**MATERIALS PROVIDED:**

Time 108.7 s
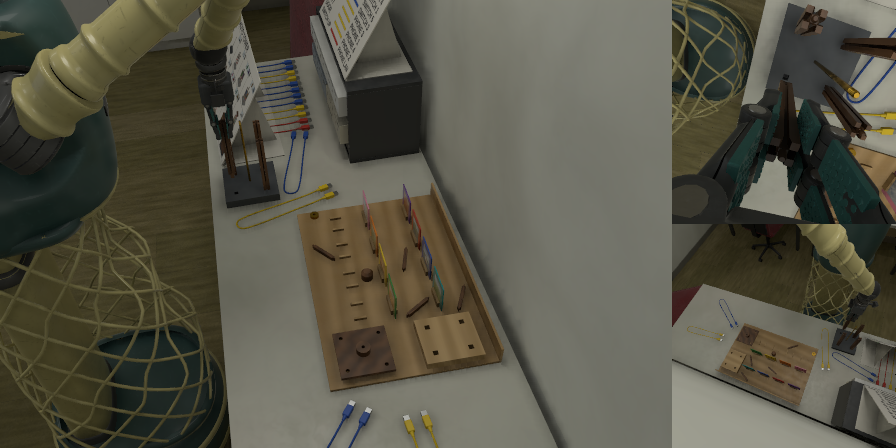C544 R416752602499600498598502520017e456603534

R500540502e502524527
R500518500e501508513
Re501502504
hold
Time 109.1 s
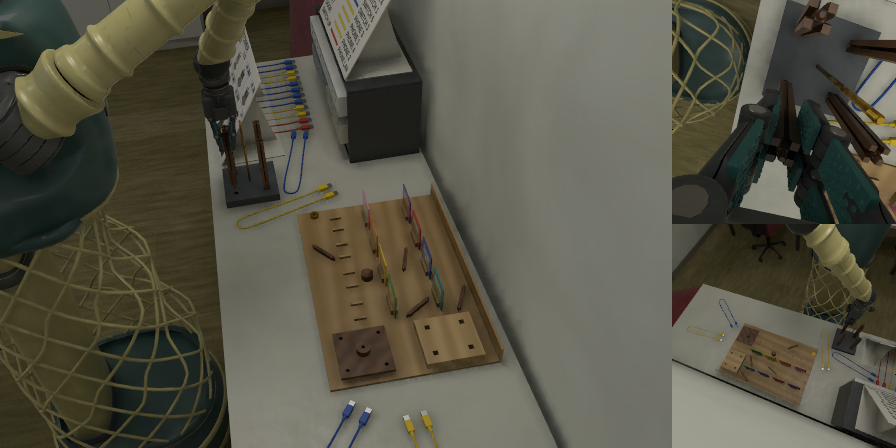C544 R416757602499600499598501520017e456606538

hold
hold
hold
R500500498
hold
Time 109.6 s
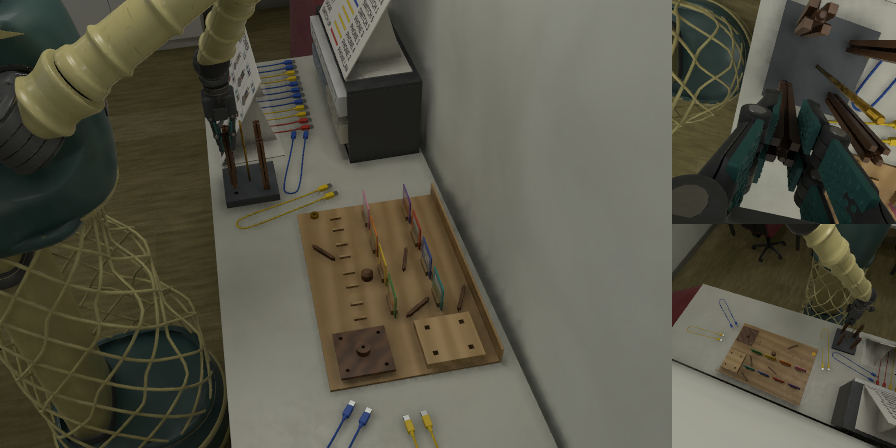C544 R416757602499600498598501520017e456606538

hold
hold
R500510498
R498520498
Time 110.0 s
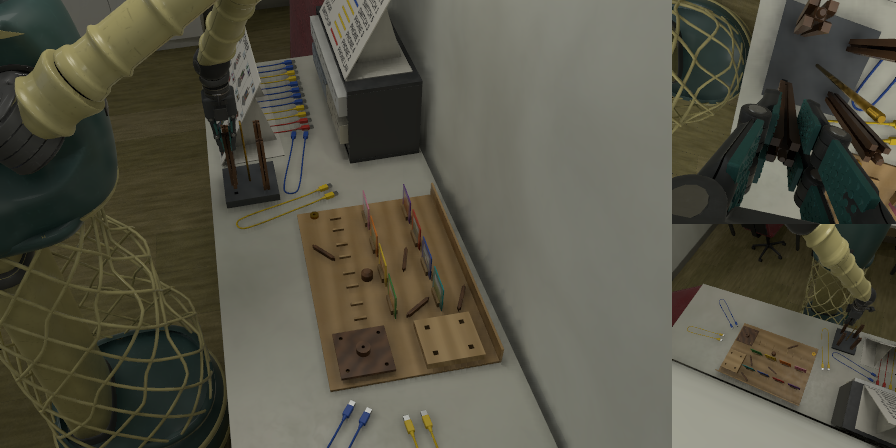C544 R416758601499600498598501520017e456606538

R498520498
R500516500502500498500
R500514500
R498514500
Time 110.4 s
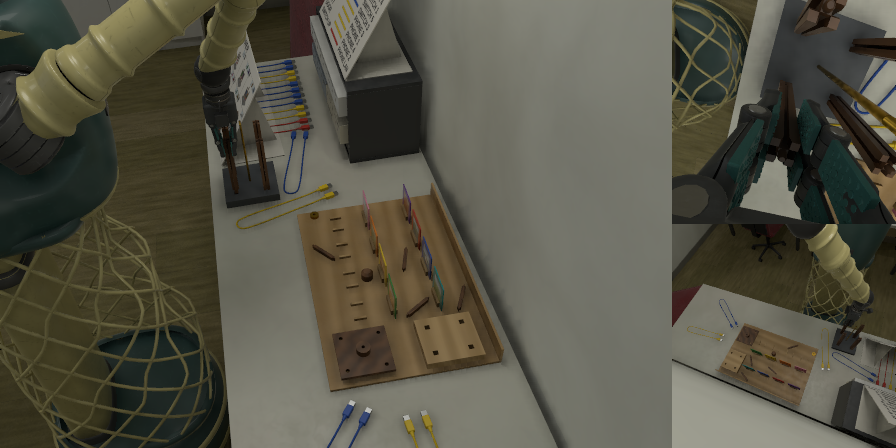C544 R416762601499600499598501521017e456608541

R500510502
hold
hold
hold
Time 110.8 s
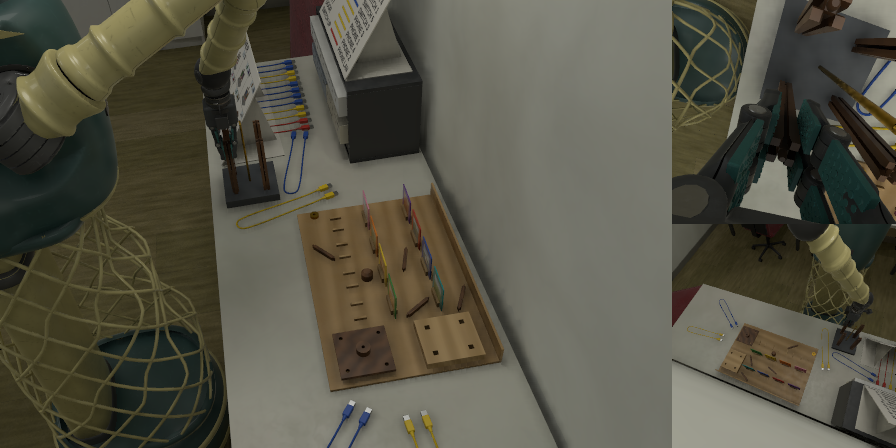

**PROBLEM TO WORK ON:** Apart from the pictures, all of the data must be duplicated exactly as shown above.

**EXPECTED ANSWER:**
Time 108.7 s
C544 R416752602499600498598502520017e456603534

R500540502e502524527
R500518500e501508513
Re501502504
hold
Time 109.1 s
C544 R416757602499600499598501520017e456606538

hold
hold
hold
R500500498
hold
Time 109.6 s
C544 R416757602499600498598501520017e456606538

hold
hold
R500510498
R498520498
Time 110.0 s
C544 R416758601499600498598501520017e456606538

R498520498
R500516500502500498500
R500514500
R498514500
Time 110.4 s
C544 R416762601499600499598501521017e456608541

R500510502
hold
hold
hold
Time 110.8 s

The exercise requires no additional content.